11. Aux termes de l'article L. 612-8 du code de l'entrée et du séjour des étrangers et du droit d'asile : " Lorsque l'étranger n'est pas dans une situation mentionnée aux articles L. 612-6 et L. 612-7, l'autorité administrative peut assortir la décision portant obligation de quitter le territoire français d'une interdiction de retour sur le territoire français. / Les effets de cette interdiction cessent à l'expiration d'une durée, fixée par l'autorité administrative, qui ne peut excéder deux ans à compter de l'exécution de l'obligation de quitter le territoire français. ". En outre, aux termes de l'article L. 612-10 du même code : " Pour fixer la durée des interdictions de retour mentionnées aux articles L. 612-6 et L. 612-7, l'autorité administrative tient compte de la durée de présence de l'étranger sur le territoire français, de la nature et de l'ancienneté de ses liens avec la France, de la circonstance qu'il a déjà fait l'objet ou non d'une mesure d'éloignement et de la menace pour l'ordre public que représente sa présence sur le territoire français ".

12. Il ressort des termes mêmes de ces dispositions que l'autorité compétente doit, pour décider de prononcer à l'encontre de l'étranger soumis à l'obligation de quitter le territoire français une interdiction de retour et en fixer la durée, tenir compte, dans le respect des principes constitutionnels, des principes généraux du droit et des règles résultant des engagements internationaux de la France, des quatre critères qu'elles énumèrent, sans pouvoir se limiter à ne prendre en compte que l'un ou plusieurs d'entre eux.

13. Il ressort des pièces du dossier que M. B résidait irrégulièrement sur le territoire national, ainsi qu'il a été dit, depuis quatre ans à la date de la décision attaquée, et qu'il n'a pas fait l'objet d'une précédente décision d'éloignement à laquelle il se serait soustrait. Si le préfet du Nord fait valoir, en outre, que l'intéressé constituerait une menace pour l'ordre public, il n'établit pas l'existence des faits de vol, conduite sans permis de conduire et usage de stupéfiants par leur seule mention dans la décision attaquée, le préfet ne faisant au demeurant pas état d'une quelconque condamnation pénale du requérant. Dans ces conditions, le préfet du Nord a entaché sa décision portant interdiction de retour sur le territoire français de M. B pour une durée de deux ans d'erreur d'appréciation.

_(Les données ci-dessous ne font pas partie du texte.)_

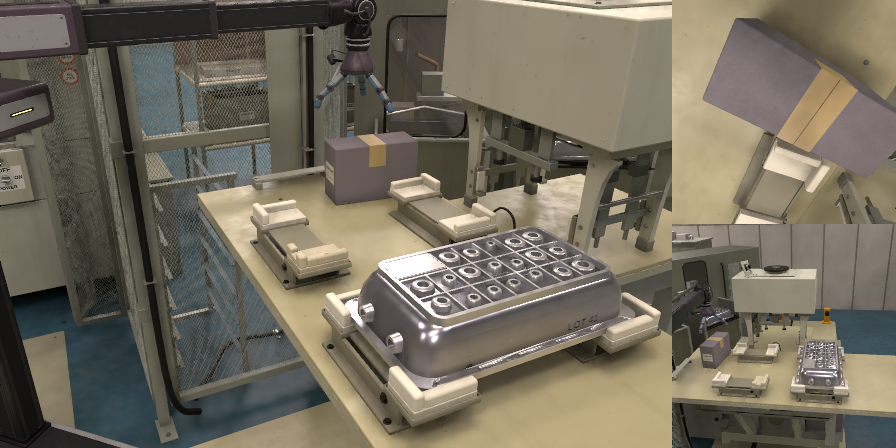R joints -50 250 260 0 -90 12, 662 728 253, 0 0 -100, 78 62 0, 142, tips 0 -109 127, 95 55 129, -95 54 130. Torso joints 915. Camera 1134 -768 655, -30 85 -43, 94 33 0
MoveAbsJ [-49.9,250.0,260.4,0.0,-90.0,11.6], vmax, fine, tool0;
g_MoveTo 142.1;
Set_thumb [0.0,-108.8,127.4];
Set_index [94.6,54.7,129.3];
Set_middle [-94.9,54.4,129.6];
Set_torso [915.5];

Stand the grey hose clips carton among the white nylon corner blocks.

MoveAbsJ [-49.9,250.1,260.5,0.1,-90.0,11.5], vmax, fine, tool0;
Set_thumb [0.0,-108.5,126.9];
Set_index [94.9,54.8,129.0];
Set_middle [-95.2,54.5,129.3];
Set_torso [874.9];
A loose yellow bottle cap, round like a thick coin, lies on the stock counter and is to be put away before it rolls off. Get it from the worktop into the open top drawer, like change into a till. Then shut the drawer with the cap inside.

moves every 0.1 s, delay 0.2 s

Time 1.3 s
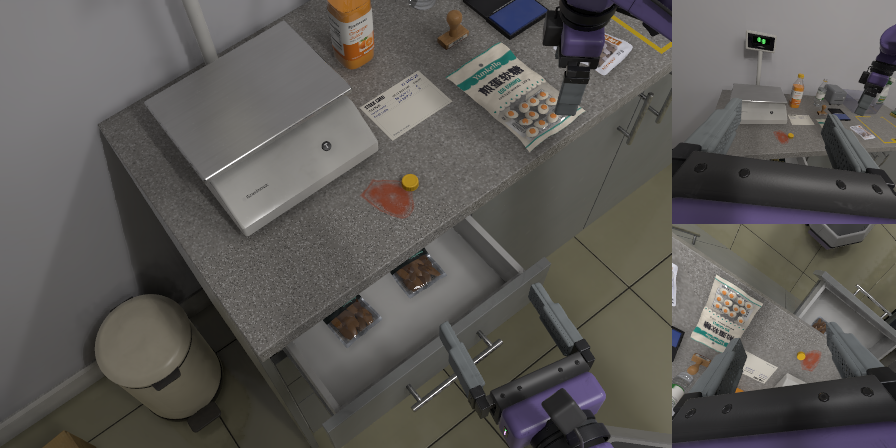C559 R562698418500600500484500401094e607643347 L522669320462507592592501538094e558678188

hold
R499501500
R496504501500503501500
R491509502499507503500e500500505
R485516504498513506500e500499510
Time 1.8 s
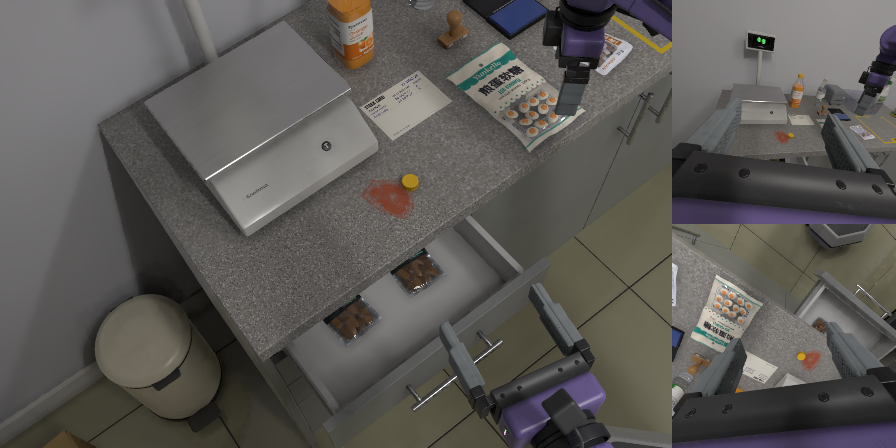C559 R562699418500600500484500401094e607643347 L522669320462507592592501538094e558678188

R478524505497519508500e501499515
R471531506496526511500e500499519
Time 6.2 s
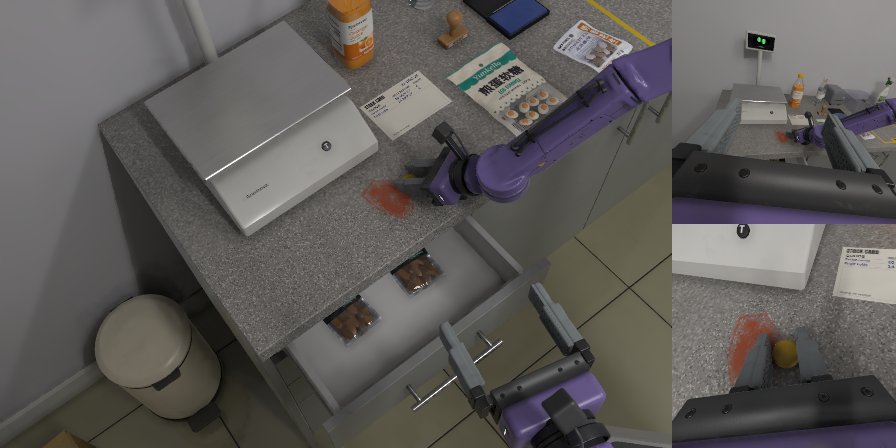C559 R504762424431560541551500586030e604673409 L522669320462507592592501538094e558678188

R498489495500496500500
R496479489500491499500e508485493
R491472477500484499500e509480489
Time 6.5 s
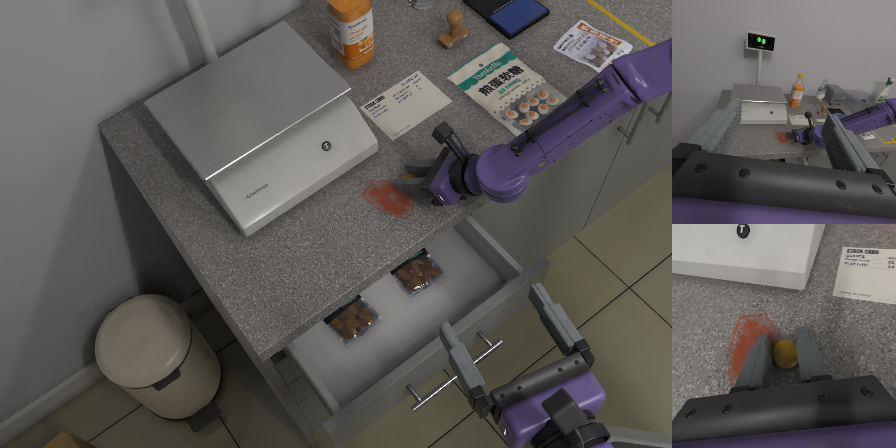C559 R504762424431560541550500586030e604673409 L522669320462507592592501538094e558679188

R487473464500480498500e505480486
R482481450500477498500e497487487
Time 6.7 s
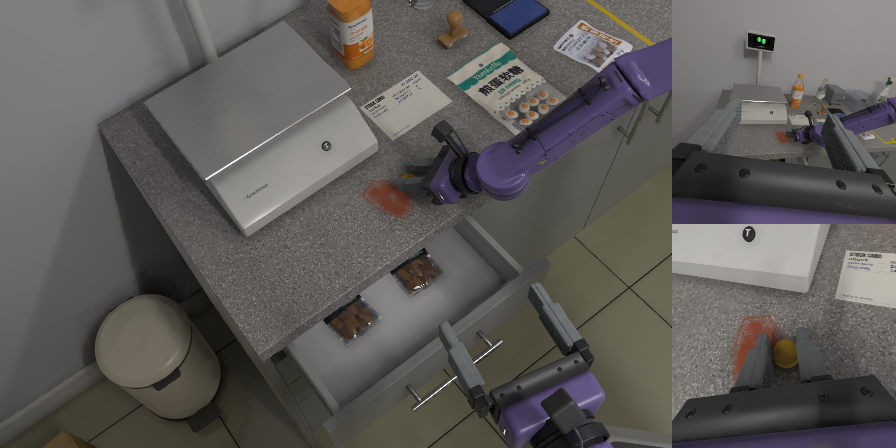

14. Il résulte de tout ce qui précède que M. B est seulement fondé à solliciter l'annulation de l'arrêté du préfet du Nord du 5 août 2023 en ce qu'il porte interdiction de retour sur le territoire français pour une durée de deux ans.

Sur les conclusions aux fins d'injonction :

15. Le présent jugement, qui se borne à prononcer l'annulation de la décision du préfet du Nord interdisant le retour de M. B sur le territoire français pour une durée de deux ans, mais rejette les conclusions du requérant tendant à l'annulation de l'arrêté contesté du préfet en ce qu'il porte obligation de quitter sans délai le territoire français et fixe son pays de destination, n'appelle ainsi, dans les circonstances de l'espèce, aucune mesure d'exécution. Par suite, les conclusions de M. B aux fins d'injonction et d'astreinte ne peuvent qu'être rejetées.

Sur les frais liés au litige :

16. Les dispositions de l'article L. 761-1 du code de justice administrative font obstacle à ce que l'Etat, qui ne peut être regardé comme la partie perdante dans la présente instance, soit condamné à verser au conseil de M. B la somme qu'il demande en application de ces dispositions et de celles de l'article 37 de la loi du 10 juillet 1991.

D E C I D E :

Article 1er : L'arrêté du préfet du Nord du 5 août 2023 est annulé en ce qu'il porte interdiction de retour de M. B sur le territoire français pour une durée de deux ans.

Article 2 : Le surplus des conclusions de la requête de M. B est rejeté.

Article 3 : Le présent jugement sera notifié à M. A B, à Me Zaïri et au préfet du Nord.

Rendu public par mise à disposition au greffe le 13 mars 2024.

Le magistrat désigné,

Signé,

Y. LIVENAISLa greffière,

Signé,

N. BELHARRET

La République mande et ordonne au préfet du Nord en ce qui la concerne ou à tous commissaires de justice à ce requis en ce qui concerne les voies de droit commun

contre les parties privées, de pourvoir à l'exécution de la présente décision.